The below example demonstrates filtering by file extensions and indicating files to migrate by imposing a maximum byte size.

Code

from file_processing import Directory

directory = Directory('tests/resources/directory_test_files')
directory.generate_report(report_file='temp1.csv', 
                          filters={'extensions': ['.csv', '.docx', '.pptx']}, 
                          migrate_filters={'max_size': 50000})

Report

Text and Keyword Extraction#

Parameters - include_text, char_limit, keywords, check_title_keywords

The include_text parameter decides whether to extract text from files, and the char_limit limit imposes a charater limit on each metadata value.

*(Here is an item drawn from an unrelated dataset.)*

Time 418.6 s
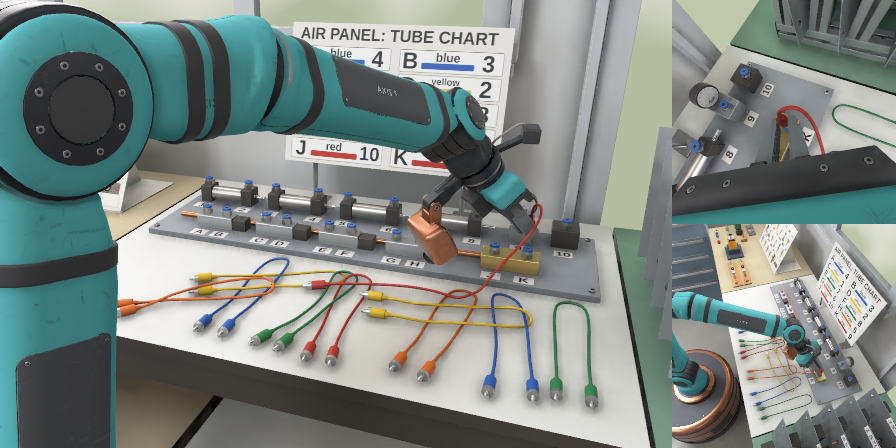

The keywords parameter is a list of words to scan the text for. The number of keywords that appear in the text metadata will be summed and displayed. If check_title_keywords is enabled, the the file name will also be searched for keywords. Note that include_text=True is required to search for keywords in the text, but not for searching for keywords in the file name. Finally, the keyword search is restricted by the char_limit. For example, if the char_limit=100, then only the first 100 characters are searched for the keyword.

Code

from file_processing import Directory

directory = Directory('tests/resources/directory_test_files')
directory.generate_report(report_file='temp1.csv', 
                          keywords=['Health', 'Canada'],
                          check_title_keywords=True,
                          include_text=True,
                          char_limit=1000,
                          split_metadata=True)

split_metadata=False

The keywords columns are kept in their respective columns in a dictionary format.

split_metadata=True

The keywords columns are split by each word.

File-specific Metadata#

Parameters - open_files

This setting controls whether file-specific metadata is computed. When set to False, files will not be openned and only generic metadata will be extracted. The runtime will also be drastically faster.

open_files=False

Only generic metadata appears.

open_files=True

The metadata column with file-specific metadata appears.

Batch Running#

Parameters - batch_size, recovery_mode, start_at

By default, files are read, filtered, then processed in batches of 500 before being written to the output CSV. This is to prevent losing all data if the program were to crash. A higher batch size is recommended for larger directories.

Related to the issue of crashing is the option to enable recovery_mode, which reads how far the last execution got based on how many lines are in the CSV file. It will then compute the start_at index, which is the nth file to start processing at (irrespective of filters). This start_at parameter can also be manually set. Also note that recovery_mode will prevent the overwriting of the existing report - any further data will be appended to what is already there.

Usage: By default, batch_size=500, recovery_mode=False, start_at=0. Suppose we are processing a large directory of ~10000 files and the program just crashed so we have an incomplete report. We would want a larger batch size and to enable recovery_mode:

from file_processing import Directory

directory = Directory('.')
directory.generate_report(report_file='metadata.csv',
                          batch_size=1000,
                          recovery_mode=True)